En dépit des appels internationaux à un cessez-le-feu et à la cessation des offensives, le M23 soutenu par l’armée rwandaise, a continué sa progression dans les provinces du Nord-Kivu et du Sud-Kivu entraînant la perte de nombreuses vies humaines lors de la prise de contrôle de Goma, a constaté Mme Keita. Depuis la prise de Goma, le M23 restreint la liberté de mouvement de la MONUSCO empêchant l’évaluation des dégâts à l’aéroport de Goma et l’élimination des munitions non explosées dans la ville, a-t-elle ajouté. Le M23 a également empêché la MONUSCO de réapprovisionner en eau et en produits de première nécessité les troupes de la Mission de la Communauté de développement de l’Afrique australe (SADC) en RDC. Le contrôle par le M23 de toutes les routes sous sa domination pose de sérieux défis au personnel civil et en uniforme de la MONUSCO dont la priorité est la protection de la population civile, s’est inquiétée la Représentante spéciale.
La situation est d’autant plus critique que les conditions sanitaires et d’hygiène se détériorent rapidement, posant un risque à la fois pour les personnes protégées et le personnel de la Mission. Cette problématique alimente la désinformation et est utilisée afin d’amplifier les sentiments anti-MONUSCO, s’est désolée la haute fonctionnaire.
Mme Keita a encore exprimé ses préoccupations face à la grave détérioration de la situation des droits humains dans le Nord-Kivu et le Sud-Kivu. Outre les décès dus aux combats, la Mission a documenté des cas de recrutement forcé et des mouvements continuels de personnes déplacées autour de Goma. Les conditions d’un retour sûr, volontaire, informé et digne pourraient ne pas être garanties, a-t-elle prévenu. La Mission a de plus enregistré de multiples perquisitions d’hôpitaux et de maisons par le M23. Le Bureau conjoint des Nations Unies aux droits de l’homme reçoit quotidiennement des demandes de protection individuelle émanant de divers acteurs sociaux et des défenseurs des droits humains menacés de représailles par le M23.
Venant aux efforts régionaux, la Représentante spéciale a salué la conclusion du sommet conjoint de la Communauté d’Afrique de l’Est (CEA) et de la SADC, le 8 février, appelant à la cessation des hostilités et au cessez-le-feu immédiat. Les deux communautés ont insisté sur la reprise des négociations et du dialogue avec toutes les parties étatiques et non étatiques, y compris le M23, dans le cadre des processus de Luanda et de Nairobi. Leur demande de rétablissement des services publics, de réouverture immédiate de l’aéroport de Goma et des voies de ravitaillement doit être mise en œuvre sans délai, a prié Mme Keita.
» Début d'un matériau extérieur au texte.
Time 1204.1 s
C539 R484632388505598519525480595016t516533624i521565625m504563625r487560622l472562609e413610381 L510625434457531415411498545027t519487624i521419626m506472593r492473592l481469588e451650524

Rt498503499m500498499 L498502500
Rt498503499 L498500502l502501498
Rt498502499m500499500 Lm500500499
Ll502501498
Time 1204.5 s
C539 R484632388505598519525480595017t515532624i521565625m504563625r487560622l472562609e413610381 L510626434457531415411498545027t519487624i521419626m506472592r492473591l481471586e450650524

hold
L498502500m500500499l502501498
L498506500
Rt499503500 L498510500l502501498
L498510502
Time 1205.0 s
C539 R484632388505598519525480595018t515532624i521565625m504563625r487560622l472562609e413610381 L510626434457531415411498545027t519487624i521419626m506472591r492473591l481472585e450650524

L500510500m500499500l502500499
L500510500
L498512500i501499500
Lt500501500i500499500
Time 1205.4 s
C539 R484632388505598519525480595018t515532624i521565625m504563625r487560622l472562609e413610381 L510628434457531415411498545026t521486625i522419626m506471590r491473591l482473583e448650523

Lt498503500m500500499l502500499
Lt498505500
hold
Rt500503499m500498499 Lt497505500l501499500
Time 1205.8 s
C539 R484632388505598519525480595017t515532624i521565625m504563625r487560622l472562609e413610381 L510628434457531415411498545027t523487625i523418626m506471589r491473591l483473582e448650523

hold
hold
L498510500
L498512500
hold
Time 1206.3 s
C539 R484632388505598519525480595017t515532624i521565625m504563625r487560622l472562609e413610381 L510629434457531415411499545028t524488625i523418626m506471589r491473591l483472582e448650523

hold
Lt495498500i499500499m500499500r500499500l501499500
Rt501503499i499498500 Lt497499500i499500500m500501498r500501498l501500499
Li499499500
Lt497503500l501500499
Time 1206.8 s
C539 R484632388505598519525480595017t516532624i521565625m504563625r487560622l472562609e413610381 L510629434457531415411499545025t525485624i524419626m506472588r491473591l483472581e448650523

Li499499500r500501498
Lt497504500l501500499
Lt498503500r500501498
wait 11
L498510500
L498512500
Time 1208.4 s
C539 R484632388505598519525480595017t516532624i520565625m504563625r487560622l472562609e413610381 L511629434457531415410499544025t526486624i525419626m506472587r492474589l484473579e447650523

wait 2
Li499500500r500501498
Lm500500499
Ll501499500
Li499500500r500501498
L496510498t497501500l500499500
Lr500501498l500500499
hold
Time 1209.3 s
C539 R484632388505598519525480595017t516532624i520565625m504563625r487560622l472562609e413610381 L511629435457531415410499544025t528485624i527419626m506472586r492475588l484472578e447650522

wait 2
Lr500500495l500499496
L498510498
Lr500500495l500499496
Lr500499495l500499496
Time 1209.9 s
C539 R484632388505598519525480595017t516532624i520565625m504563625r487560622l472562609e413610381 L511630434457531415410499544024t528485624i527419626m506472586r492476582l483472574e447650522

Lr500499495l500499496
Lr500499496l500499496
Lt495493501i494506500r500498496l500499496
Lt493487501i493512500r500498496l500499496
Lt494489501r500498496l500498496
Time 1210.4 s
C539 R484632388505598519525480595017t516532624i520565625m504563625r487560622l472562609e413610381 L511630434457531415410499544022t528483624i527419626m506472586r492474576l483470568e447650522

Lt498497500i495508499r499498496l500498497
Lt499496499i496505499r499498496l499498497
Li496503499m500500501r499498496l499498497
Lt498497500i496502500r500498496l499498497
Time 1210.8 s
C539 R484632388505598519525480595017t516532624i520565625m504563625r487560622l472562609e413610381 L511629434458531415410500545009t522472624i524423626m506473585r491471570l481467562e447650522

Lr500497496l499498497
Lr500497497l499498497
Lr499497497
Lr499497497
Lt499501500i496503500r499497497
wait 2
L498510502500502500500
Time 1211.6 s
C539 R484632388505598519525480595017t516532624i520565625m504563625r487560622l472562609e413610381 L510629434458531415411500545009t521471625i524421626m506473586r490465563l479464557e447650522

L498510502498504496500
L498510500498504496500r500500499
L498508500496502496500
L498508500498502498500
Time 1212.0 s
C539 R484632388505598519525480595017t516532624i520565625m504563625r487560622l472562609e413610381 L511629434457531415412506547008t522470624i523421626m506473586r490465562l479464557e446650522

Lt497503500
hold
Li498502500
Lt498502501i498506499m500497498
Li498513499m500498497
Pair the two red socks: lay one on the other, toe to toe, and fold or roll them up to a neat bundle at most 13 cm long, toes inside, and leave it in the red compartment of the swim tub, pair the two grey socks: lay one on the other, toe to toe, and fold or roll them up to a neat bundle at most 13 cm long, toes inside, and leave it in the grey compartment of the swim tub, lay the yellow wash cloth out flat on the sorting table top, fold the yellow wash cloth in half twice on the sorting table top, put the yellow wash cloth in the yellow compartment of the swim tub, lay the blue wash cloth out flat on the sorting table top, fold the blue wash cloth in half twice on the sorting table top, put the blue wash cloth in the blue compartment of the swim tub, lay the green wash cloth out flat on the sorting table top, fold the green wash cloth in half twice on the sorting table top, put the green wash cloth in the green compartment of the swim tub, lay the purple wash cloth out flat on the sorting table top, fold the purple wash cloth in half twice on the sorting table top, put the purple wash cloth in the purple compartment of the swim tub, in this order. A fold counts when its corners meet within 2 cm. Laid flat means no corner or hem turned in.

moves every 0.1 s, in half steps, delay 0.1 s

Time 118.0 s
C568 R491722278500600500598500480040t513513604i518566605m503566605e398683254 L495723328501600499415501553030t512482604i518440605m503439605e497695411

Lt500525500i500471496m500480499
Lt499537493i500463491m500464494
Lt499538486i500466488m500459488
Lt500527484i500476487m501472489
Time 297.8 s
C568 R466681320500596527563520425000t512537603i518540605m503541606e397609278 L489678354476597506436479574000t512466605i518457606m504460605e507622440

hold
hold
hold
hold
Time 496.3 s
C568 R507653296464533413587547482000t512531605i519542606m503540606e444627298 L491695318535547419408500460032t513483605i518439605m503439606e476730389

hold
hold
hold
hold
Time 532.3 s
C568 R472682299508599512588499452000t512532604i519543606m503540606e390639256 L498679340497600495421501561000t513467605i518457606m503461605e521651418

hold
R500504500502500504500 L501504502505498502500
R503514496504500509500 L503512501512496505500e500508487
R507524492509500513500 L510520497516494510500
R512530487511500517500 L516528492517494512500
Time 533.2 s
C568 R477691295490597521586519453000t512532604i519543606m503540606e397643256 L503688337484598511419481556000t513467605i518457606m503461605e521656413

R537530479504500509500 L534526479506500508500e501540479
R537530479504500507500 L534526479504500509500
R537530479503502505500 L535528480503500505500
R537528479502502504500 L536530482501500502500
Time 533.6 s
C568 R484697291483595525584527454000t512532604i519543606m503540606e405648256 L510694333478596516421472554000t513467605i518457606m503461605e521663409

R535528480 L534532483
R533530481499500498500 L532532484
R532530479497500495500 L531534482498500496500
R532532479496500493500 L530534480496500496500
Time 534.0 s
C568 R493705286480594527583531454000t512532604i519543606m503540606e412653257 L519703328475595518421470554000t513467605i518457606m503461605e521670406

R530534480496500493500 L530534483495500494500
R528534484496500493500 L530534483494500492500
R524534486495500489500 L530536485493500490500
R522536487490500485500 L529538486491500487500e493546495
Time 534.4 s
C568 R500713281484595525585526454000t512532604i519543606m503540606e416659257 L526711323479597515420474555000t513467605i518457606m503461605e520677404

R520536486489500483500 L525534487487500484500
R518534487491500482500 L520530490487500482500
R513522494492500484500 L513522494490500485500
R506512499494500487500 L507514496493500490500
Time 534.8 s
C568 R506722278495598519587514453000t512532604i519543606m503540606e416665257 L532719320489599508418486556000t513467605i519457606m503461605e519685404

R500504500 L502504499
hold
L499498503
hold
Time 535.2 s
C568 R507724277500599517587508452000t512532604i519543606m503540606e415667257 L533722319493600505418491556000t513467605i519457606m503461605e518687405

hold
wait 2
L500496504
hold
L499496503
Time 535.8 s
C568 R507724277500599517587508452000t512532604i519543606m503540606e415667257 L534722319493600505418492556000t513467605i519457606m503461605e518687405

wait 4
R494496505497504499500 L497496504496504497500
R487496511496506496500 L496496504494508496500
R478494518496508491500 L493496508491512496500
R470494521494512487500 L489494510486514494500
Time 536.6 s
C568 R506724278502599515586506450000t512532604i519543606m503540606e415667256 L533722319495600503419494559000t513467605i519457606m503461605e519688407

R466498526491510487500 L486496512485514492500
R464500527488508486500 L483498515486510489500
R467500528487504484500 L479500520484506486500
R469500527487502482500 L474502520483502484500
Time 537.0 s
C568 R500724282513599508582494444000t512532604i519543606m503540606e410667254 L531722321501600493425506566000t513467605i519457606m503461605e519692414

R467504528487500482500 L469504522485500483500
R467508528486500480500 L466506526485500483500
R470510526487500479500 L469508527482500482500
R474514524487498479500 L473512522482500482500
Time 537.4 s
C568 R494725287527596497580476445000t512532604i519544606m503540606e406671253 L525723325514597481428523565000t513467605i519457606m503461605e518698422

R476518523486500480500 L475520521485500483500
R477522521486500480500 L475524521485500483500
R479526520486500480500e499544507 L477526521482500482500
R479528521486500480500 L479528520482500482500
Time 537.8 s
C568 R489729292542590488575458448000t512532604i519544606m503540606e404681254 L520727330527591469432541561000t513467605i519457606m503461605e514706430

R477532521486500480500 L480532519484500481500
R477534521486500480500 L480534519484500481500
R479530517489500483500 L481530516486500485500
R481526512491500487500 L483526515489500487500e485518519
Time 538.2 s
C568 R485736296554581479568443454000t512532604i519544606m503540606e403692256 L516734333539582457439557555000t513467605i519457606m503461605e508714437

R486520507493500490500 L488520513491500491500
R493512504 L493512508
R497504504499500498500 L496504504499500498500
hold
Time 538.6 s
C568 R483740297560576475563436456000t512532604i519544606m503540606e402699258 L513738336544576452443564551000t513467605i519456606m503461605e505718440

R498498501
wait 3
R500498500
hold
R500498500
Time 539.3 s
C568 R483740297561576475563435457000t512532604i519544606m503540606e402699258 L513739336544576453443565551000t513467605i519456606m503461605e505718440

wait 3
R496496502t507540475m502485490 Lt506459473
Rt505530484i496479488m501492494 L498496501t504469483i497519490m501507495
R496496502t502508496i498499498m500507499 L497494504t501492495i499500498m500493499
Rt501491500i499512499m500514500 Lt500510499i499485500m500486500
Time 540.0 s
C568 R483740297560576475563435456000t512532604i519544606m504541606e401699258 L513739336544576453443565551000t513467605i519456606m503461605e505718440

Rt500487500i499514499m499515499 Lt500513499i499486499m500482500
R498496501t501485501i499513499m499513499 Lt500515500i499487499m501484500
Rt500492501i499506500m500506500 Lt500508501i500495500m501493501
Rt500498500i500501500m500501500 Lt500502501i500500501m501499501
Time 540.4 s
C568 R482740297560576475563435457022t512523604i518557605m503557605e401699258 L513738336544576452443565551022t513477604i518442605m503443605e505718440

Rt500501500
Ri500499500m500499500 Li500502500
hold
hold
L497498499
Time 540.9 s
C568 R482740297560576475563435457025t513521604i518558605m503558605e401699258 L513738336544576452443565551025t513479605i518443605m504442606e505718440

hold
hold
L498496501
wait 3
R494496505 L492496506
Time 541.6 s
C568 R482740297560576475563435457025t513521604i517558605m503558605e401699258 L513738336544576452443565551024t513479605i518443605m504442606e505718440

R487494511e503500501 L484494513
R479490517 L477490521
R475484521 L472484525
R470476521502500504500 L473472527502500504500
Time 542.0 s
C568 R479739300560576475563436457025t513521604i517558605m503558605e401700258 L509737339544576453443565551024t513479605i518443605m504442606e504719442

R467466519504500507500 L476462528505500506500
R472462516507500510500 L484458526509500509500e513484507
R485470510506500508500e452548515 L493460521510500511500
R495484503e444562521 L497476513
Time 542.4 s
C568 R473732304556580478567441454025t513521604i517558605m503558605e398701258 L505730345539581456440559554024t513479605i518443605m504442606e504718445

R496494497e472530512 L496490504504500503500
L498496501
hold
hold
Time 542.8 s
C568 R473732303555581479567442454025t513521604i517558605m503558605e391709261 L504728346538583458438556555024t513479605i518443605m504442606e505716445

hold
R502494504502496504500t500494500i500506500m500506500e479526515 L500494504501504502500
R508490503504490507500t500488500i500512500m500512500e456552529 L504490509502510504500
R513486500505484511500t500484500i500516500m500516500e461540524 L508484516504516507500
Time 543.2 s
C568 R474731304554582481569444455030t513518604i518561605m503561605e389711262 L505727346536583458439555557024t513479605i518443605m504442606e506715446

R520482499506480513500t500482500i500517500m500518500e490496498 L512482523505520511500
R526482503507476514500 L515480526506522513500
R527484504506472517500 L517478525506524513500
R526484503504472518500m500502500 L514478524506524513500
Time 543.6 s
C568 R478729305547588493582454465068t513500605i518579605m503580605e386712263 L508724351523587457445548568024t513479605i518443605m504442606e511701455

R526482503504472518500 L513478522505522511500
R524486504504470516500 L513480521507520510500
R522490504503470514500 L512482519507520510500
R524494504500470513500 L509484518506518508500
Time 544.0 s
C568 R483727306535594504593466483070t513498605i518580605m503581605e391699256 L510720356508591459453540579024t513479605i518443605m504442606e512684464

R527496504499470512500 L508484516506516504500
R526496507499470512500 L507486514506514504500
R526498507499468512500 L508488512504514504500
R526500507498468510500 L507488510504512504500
La Représentante spéciale a encouragé les Chefs d’état-major des pays de la CEA et de la SADC à se réunir incessamment afin de définir les modalités pour la mise en œuvre du cessez-le-feu ainsi que les mesures urgentes prévues par le sommet. La MONUSCO reste déterminée à appuyer tout effort visant à ramener les parties à la table des négociations afin de trouver des solutions politiques durables à cette crise qui risque d’embraser la région route entière, a déclaré en conclusion Mme Keita.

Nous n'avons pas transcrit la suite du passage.